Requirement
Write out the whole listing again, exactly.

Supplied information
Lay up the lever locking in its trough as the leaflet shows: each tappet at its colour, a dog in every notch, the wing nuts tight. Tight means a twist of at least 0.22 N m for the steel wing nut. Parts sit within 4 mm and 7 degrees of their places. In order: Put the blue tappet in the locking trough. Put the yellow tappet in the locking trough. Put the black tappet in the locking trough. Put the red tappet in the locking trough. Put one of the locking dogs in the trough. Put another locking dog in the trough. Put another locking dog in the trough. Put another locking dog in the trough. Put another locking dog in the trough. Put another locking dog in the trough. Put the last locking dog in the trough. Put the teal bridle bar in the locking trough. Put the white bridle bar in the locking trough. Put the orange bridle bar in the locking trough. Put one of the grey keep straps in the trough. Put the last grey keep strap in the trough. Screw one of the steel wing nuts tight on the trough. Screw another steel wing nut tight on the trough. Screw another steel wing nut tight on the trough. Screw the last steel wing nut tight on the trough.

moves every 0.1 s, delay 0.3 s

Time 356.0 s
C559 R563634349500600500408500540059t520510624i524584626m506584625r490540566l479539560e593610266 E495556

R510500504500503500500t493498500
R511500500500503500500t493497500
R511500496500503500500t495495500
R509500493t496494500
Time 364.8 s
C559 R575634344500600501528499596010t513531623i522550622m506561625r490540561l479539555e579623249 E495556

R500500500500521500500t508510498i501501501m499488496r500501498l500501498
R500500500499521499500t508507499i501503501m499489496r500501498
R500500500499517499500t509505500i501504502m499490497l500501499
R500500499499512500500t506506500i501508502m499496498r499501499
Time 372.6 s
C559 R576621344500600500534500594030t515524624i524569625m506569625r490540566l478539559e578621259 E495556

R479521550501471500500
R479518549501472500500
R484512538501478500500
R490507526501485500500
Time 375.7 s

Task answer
Lay up the lever locking in its trough as the leaflet shows: each tappet at its colour, a dog in every notch, the wing nuts tight. Tight means a twist of at least 0.22 N m for the steel wing nut. Parts sit within 4 mm and 7 degrees of their places. In order: Put the blue tappet in the locking trough. Put the yellow tappet in the locking trough. Put the black tappet in the locking trough. Put the red tappet in the locking trough. Put one of the locking dogs in the trough. Put another locking dog in the trough. Put another locking dog in the trough. Put another locking dog in the trough. Put another locking dog in the trough. Put another locking dog in the trough. Put the last locking dog in the trough. Put the teal bridle bar in the locking trough. Put the white bridle bar in the locking trough. Put the orange bridle bar in the locking trough. Put one of the grey keep straps in the trough. Put the last grey keep strap in the trough. Screw one of the steel wing nuts tight on the trough. Screw another steel wing nut tight on the trough. Screw another steel wing nut tight on the trough. Screw the last steel wing nut tight on the trough.

moves every 0.1 s, delay 0.3 s

Time 356.0 s
C559 R563634349500600500408500540059t520510624i524584626m506584625r490540566l479539560e593610266 E495556

R510500504500503500500t493498500
R511500500500503500500t493497500
R511500496500503500500t495495500
R509500493t496494500
Time 364.8 s
C559 R575634344500600501528499596010t513531623i522550622m506561625r490540561l479539555e579623249 E495556

R500500500500521500500t508510498i501501501m499488496r500501498l500501498
R500500500499521499500t508507499i501503501m499489496r500501498
R500500500499517499500t509505500i501504502m499490497l500501499
R500500499499512500500t506506500i501508502m499496498r499501499
Time 372.6 s
C559 R576621344500600500534500594030t515524624i524569625m506569625r490540566l478539559e578621259 E495556

R479521550501471500500
R479518549501472500500
R484512538501478500500
R490507526501485500500
Time 375.7 s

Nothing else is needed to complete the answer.